10. Gas-fired heater and heat exchanger structure as set forth in claim 6 in which said burner comprises a flame holder tube that extends axially away from said second manifold, that has a first axial end which is open toward said second manifold and through which gas to be combusted enters the interior of said of said flame holder tube, that has a second axial end opposite its first axial that is closed, and that has a pattern of perforations in its side wall through which gas passes to a combustion space where it mixes with air and is combusted.

11. Gas-fired heater and heat exchanger structure as set forth in claim 10 including a tube that is smaller in diameter than said flame holder tube and penetrates through the first end of said flame holder tube, that conducts gas to be combusted into the interior of said flame holder tube, and that terminates approximately half-way along the length of said flame holder tube so as to introduce gas into said flame holder tube at a location approximately half-way along the length of said flame holder tube and the pattern of perforations in the side wall of said flame holder tube.
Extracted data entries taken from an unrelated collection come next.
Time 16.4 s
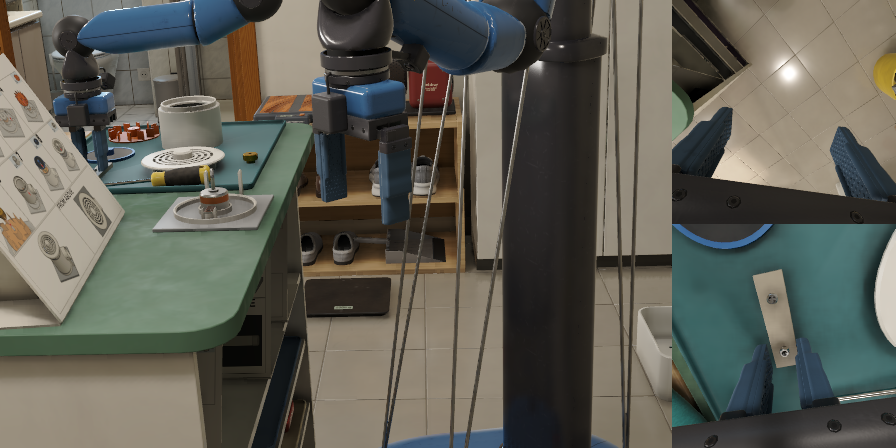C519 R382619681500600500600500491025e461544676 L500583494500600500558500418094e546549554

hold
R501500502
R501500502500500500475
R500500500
12. A gas-fired heater comprising a cylindrical casing circumferentially bounding a heat exchanger structure, said heat exchanger structure comprising plural concentric tube pairs arranged in parallel, each pair comprising an inner tube of good thermal conductivity that is arranged concentrically within an outer tube of good thermal conductivity, first ends of said inner tubes being disposed in communication with a first manifold, and second ends of said inner tubes being disposed in communication with a second manifold, said manifolds comprising annular manifold spaces, said tube pairs being arranged in a circular configuration, means providing for a liquid to be heated to flow from said first manifold space through said inner tubes to said second manifold space, means providing for a hot gas to flow through said outer tubes, plural annular fin elements of good thermal conductivity stacked onto the exterior of each said inner tube and disposed within the corresponding said outer tube transverse to the flow of said hot gas, said fin elements comprising through-holes providing for passage of said hot gas through each fin element, a combustion space disposed axially between said second manifold and ends of said outer tubes that are toward said second manifold, combustion taking place in said combustion space via a burner at said combustion space to generate said hot gas in said combustion space, and the hot gas passing from said combustion space to enter said outer tubes, and air passageway structure extending from a location proximate said first manifold to said combustion space.
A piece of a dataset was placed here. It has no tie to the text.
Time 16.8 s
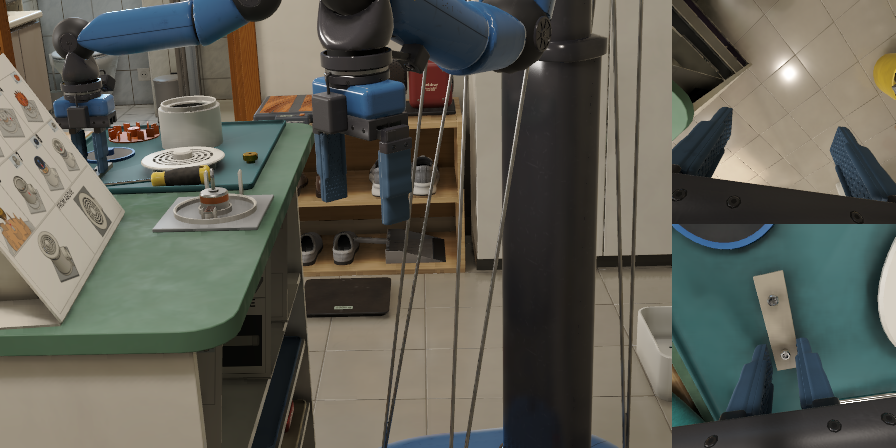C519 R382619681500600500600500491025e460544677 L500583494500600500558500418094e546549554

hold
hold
13. A gas-fired heater as set forth in claim 12 in which said air passageway structure comprises two parallel paths, one of said paths being an annular passageway space disposed between said casing and a cylindrical wall disposed between said tube pairs and said casing, and the other of said paths being a passageway space that is interior of said tube pairs.
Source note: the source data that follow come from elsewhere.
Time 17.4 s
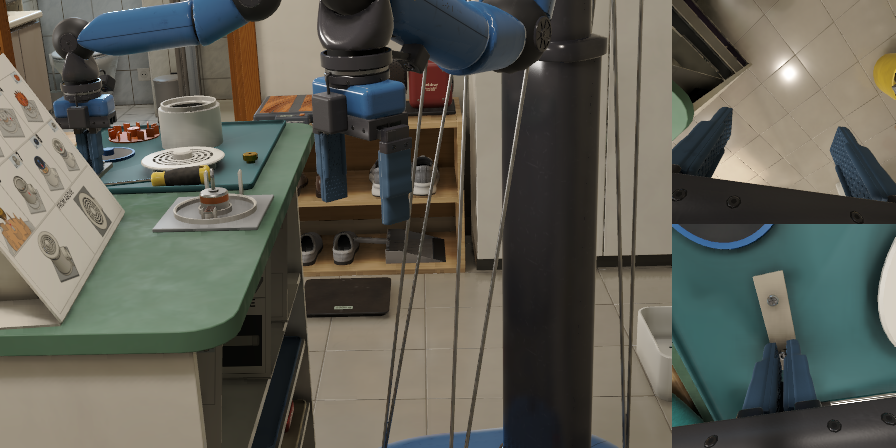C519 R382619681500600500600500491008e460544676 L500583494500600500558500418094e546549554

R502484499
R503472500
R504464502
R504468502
14. A gas-fired heater and heat exchanger structure as set forth in claim 13 in which said other of said paths is annular in shape.

15. A gas-fired heater and heat exchanger structure as set forth in claim 13 in which said burner comprises a flame holder tube that extends axially away from said second manifold, that has a first axial end which is open toward said second manifold and through which gas to be combusted enters the interior of said flame holder tube, that has a second axial end opposite its first axial that is closed, and that has a pattern of perforations in its side wall through which gas passes to a combustion space where it mixes with air and is combusted.

16. Gas-fired heater and heat exchanger structure as set forth in claim 15 including a tube that is smaller in diameter than said flame holder tube and penetrates through the first end of said flame holder tube, that conducts gas to be combusted into the interior of said flame holder tube, and that terminates approximately half-way along the length of said flame holder tube so as to introduce gas into said flame holder tube at a location approximately half-way along the length of said flame holder tube and the pattern of perforations in the side wall of said flame holder tube.